I don't do this sort of writing publicly on the internet anymore, but tonight I think I should.
I'm in Troy right now, where I went to college. I flew here to recruit for Google, which hopefully went well, and took the opportunity to see an old friend or two, which is nice. But mainly, I flew here to spend time in the RPI Playhouse.
I feel like this is really strange thing, but my relationship with the Playhouse is one of my most emotional. I've written about it before, in an essay that I simultaneously love and am embarrassed by. I spent most of the best day of my life in that building. In fact, I've probably spent more time in that building than anywhere other than the house I grew up in.
Being back there today was weird, but nice. I've been thinking about it for an hour or so now, and the best way I can think of to describe it follows.

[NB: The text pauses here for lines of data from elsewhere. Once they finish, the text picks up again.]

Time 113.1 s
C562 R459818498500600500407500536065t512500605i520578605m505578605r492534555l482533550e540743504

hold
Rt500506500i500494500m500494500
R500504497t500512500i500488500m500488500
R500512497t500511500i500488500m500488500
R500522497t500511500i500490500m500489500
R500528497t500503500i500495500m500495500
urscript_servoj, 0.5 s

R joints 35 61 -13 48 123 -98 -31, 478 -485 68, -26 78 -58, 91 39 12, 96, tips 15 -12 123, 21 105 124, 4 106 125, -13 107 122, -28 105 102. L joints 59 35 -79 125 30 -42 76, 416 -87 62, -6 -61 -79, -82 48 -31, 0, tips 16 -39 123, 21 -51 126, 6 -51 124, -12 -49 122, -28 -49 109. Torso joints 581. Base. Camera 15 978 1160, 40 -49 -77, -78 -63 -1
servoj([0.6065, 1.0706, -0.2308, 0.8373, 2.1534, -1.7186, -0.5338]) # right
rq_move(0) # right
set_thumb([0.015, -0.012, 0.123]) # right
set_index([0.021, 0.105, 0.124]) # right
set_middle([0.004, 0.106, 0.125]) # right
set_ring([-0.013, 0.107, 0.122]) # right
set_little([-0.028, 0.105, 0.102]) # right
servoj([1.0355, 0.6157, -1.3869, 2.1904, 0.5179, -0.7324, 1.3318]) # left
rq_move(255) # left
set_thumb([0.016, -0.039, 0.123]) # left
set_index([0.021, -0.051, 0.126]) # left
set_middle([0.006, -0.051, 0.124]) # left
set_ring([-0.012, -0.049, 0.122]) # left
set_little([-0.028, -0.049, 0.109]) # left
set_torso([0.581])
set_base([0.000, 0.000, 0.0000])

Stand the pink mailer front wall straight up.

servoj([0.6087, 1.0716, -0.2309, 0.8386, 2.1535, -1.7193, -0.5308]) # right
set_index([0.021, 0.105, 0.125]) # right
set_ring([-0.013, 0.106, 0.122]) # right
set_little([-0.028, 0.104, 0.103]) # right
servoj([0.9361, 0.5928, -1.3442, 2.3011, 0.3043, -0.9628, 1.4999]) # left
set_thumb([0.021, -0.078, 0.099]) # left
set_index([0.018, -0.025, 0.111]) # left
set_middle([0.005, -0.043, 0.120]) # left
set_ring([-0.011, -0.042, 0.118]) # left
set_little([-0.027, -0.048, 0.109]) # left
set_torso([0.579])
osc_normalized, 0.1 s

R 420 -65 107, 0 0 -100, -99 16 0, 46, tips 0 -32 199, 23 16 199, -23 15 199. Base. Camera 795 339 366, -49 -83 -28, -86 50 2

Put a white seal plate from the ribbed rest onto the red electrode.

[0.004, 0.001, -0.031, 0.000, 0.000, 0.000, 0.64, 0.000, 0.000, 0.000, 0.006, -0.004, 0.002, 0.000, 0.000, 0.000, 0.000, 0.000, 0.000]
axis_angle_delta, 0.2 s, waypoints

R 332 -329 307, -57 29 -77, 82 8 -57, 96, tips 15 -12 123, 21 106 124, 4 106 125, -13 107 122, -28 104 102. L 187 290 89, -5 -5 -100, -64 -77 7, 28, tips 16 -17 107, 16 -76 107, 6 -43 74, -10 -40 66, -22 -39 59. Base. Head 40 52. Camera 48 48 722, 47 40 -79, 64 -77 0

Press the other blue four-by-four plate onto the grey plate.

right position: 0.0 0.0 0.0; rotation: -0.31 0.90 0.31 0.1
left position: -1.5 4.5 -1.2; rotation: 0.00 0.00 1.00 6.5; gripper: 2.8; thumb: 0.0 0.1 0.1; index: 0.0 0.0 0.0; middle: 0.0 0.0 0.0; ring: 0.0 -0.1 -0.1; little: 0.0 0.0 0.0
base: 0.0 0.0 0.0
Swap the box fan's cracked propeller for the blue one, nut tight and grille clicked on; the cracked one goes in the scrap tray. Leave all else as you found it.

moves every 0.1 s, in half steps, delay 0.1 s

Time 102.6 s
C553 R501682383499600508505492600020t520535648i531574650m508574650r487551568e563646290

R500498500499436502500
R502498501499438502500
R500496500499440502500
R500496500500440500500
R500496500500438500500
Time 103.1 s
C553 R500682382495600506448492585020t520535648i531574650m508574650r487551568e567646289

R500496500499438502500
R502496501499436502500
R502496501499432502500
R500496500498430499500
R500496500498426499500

It was like hugging an old girlfriend for the first time in years. Remembering how she smelled and felt, and how things used to be. Everything was just comfortable and nice, and I felt like I should just stay. Its weird how, in that moment, all there was was who I am and what this place means to me. There was a moment just like when you're with your ex, and you know if you kiss you'll be back where you were in a heartbeat, and maybe that's all you ever wanted.
When I left RPI, leaving the Players was like going through a particularly rough breakup, where she doesn't call you anymore because she can't handle it, and maybe is also an inanimate building. I spent more than a year being sad about not being in that space anymore, and the first time I visited was tremendously traumatic.
I guess I wonder if other people have relationships like this with buildings. I'd bet other stagehands do, but I've never really gotten anyone to talk about it.